Die Vorzüge eines Laser-Entfernungsmesser

Die niedrige Reaktionszeit ist der große Vorzug dieses Verfahrens, wobei hier Messdistanzen von 1 m bis zu mehreren 10 km in die Tat umgesetzt werden können. Es gibt jedoch auch Nachteile, da die Messung sehr kurze Zeiten erfordert (Nano- bis Pico-Sekunden), weshalb es sich als schwierig gestaltet, eine größere Auflösung als ein paar Zentimeter hinzubekommen. Von der Distanz abhängig ist die Phasenverschiebung des reflektieren Laserstrahls bzw. dessen Modulation in Relation zum ausgesandten Strahl. Dabei kann man die Phasenverschiebung messen und dazu verwenden, um die Entfernung zu ermitteln, die der Strahl zurückgelegt hat. Der Laser-Entfernungsmesser arbeitet analog zu einem Laserinterferometer, wenn die Laserfrequenz selbst zur Überlagerung verwendet wird. Dabei werden vom Laserinterferometer keine Absolut-Weglängen gemessen, sondern lediglich die relative Differenz wenn ein Referenzspiegel bzw. das Ziel verschoben wird.

Wird der Spiegel verschoben, kommt es zu einer periodischen Modulation (Interferenz) der Summe des ausgesandten bzw. reflektierten Strahls. Der Laser durchläuft während des Verschiebens um ½-Länge Lichtwelle exakt eine Periode. Wenn man die Durchgänge mitzählt und anschließend mit der Lichtwellenlänge multipliziert, bekommt man die gesuchte Distanz. Wird das Signal präzise ausgewertet, können detailgetreue Genauigkeiten von ca. 1/100 Wellenlängen erreicht werden, was bei optisch erkennbarem Licht wenigen Nanometern entspricht.

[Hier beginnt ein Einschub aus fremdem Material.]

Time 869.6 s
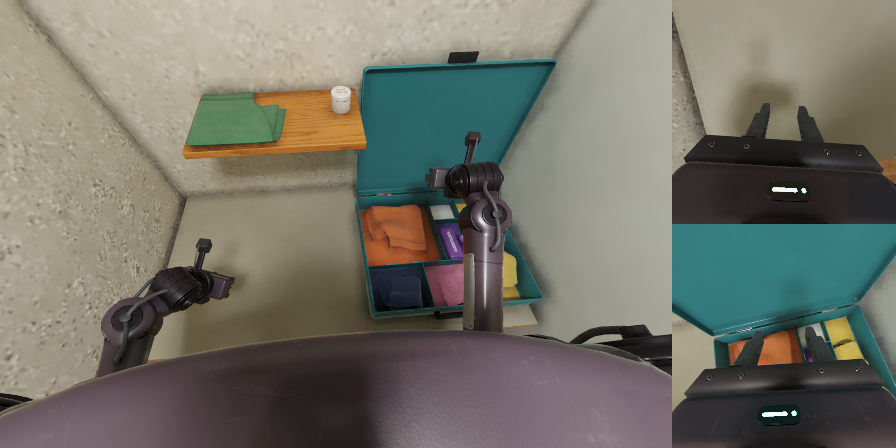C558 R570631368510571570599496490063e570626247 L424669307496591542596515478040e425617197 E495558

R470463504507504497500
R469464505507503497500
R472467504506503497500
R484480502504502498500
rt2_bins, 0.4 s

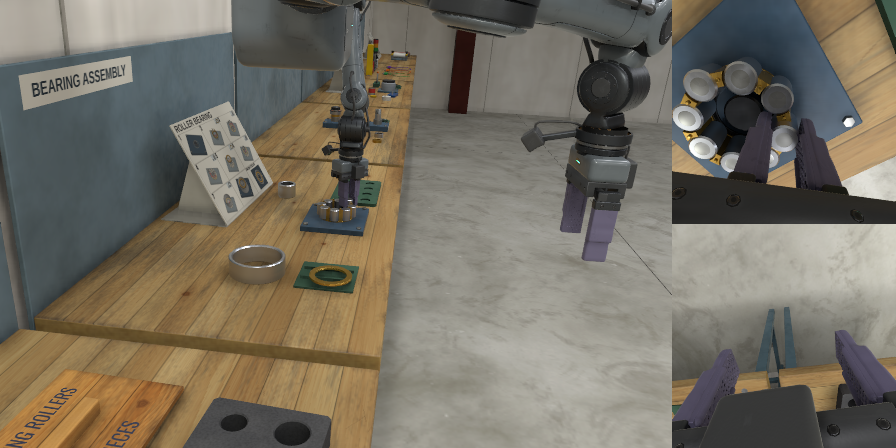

Bei der Lasertriangulation mit projiziert man auf das Messeobjekt einen Laserstrahl und beobachtet das Objekt mit der Kamera einer CCD Zeile oder einer ortsauflösenden Fotodiode, die sich neben dem Sensor befindet. Wenn sich die Entfernung des Messeobjektes zum Sensor verringert, changiert auch der Winkel unter jenem man den Lichtpunkt beobachtet, somit wird die Position des Bildes auf dem Fotoempfänger ebenfalls verändert. Man kann dann mittels der Positionsänderung unter Zuhilfenahme der Winkelfunktionen die Entfernung des Objektes vom Laserprojektor berechnen.

Unter dem Strich zeigt ein Laser-Entfernungsmesser seinem Nutzer genauestens an, wie weit er von seinem Ziel entfernt steht. Die schafft beispielsweise der Laser-Entfernungsmesser PCE-LRF 600, der über einen augensicheren Laser mit sechsfacher Vergrößerung verfügt. Damit kann der Anwender beispielsweise die Entfernung eines Gebäudes bis auf maximal 1 m genau kalkulieren. High Ende Technologie, die in allen Belangen höchsten Qualitätsansprüchen genügt, ist im Laser-Entfernungsmesser PCE-LRF 600 vorhanden. Auf die Bedürfnisse und Wünsche des Anwenders sind die Bedienung und das Design perfekt abgestimmt. Damit ein verwacklungsfreieres Messen mit der dafür benötigten Bildruhe erreicht werden kann, wird der Laser-Entfernungsmesser nicht wie ein Fernglas mit beiden Händen fixiert, denn der Laser Entfernungsmesser ist für die Bedienung mit nur einer Hand konzipiert.

Der kleine Laser-Entfernungsmesser für die Hemdtasche

Bei Distanzen, die geringer sind als 6 m, können mit dem Laser-Entfernungsmesser PCE-LRF 600 besonders schnelle Messergebnisse in die Tat umgesetzt werden. Kinderleicht und bequem gestaltet sich dabei die Handhabung des Laser-Entfernungsmesser PCE-LRF 600. Das Gerät wiegt lediglich 165 g, weshalb sich der Laser-Entfernungsmesser besonders kompakt darstellt und deshalb ein optimaler Begleiter ist, schließlich passt der Laser-Entfernungsmesser sogar in jede Hemdtasche.